In the meantime, NASA, in its infinite wisdom, decided to not give the project SOFIA any money for the next fiscal year (btw, the technical hurdles mentioned by that press release were nonexistant). This was the project that was going to be paying my husband starting in August until I graduated. They have already spent half a billion dollars (yes, that's billion, with a b) on this project and they were effectively cancelling it. It was a project for a telescope on an airplane. The airplane had been built and modified to fit the telescope. The telescope was in its final stages of development. Several instruments that were to accompany the telescope (one of which J was working on) were nearing completion. And now it is all stopped. In fact, they stopped giving them money for the current fiscal year.
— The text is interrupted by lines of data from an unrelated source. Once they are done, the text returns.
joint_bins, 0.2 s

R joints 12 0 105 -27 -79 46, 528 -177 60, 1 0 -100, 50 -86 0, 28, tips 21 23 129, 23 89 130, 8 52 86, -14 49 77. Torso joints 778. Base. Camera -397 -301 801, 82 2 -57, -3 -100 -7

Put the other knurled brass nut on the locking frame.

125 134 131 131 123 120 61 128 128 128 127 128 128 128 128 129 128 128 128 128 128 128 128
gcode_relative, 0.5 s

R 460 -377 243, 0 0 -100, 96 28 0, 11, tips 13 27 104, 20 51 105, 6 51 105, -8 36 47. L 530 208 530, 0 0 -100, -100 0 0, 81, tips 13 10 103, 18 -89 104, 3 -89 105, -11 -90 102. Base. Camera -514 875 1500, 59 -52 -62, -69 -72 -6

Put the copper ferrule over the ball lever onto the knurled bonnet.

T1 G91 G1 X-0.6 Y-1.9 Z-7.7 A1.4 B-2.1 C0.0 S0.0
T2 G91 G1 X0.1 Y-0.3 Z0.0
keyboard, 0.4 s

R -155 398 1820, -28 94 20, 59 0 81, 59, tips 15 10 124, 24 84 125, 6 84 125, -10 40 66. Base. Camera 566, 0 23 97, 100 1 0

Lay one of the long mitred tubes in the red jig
Now, I could rant about the stupidity of this and the workings of the federal government and how this country is going to go to hell in a handbasket if we keep cutting funding for basic research, but that's immaterial at this point. The important thing is that J needed a new job. And that job was not going to be in Chicago. He was able to get funding through Sept. and then he heads to Pasadena to work with a group at Caltech. So, despite our best efforts, we are going to be separated yet again.
This made my situation even more desperate. I really need to graduate, but I had no data. I am determined to graduate by next Feb. at the latest, but yet, I had no data. I had no idea how I was going to accomplish this. Whenever I sat down to think about it, I got panicky. So, I tried to stop thinking about it.
On top of this, six years is starting to get old for a grad student in my department at my school. They frown upon you staying longer than that. They stop increasing your stipend every year. Your advisor starts thinking of you as a burden. Your committee starts pushing you to finish up and get out. Except I had nothing to finish because I hadn't gotten my start. This also made me panicky. Again, I tried to not think about it.
Then, finally, this week, I got a Result. Something I can build a paper around. Something that is going to let me get out of here and move to California where it is sunny year round (important because I have Seasonal Affective Disorder) and where my husband will be starting in October. This is what I've been waiting for all of these years.
I'm a realist, though. I know this could still go horribly awry. It wouldn't be the first time such has happened to a graduate student. But, now, I have hope. Hope that this will all end up okay and I won't be forced to leave without my PhD because after 6 years, I still didn't have a real project. Hope that I won't be separated from my husband for another 3 years (and this time, he wouldn't be coming home on weekends). Hope that I will eventually be done with research and I never have to look at a pipet again (well, at least for awhile--I gotta tell ya', after all of this, I'm sick of research).
So, that's what this is all about. That is why I am celebrating (a little, quietly, so that the lab work doesn't hear me and think that I'm getting a little too uppity and decide to stop working out of spite).
You definitely have many reasons to celebrate--so crack the champagne (or whatever your wicked celebratory treat of choice is) and do it! Very happy for you and hoping the future brings nothing but the best.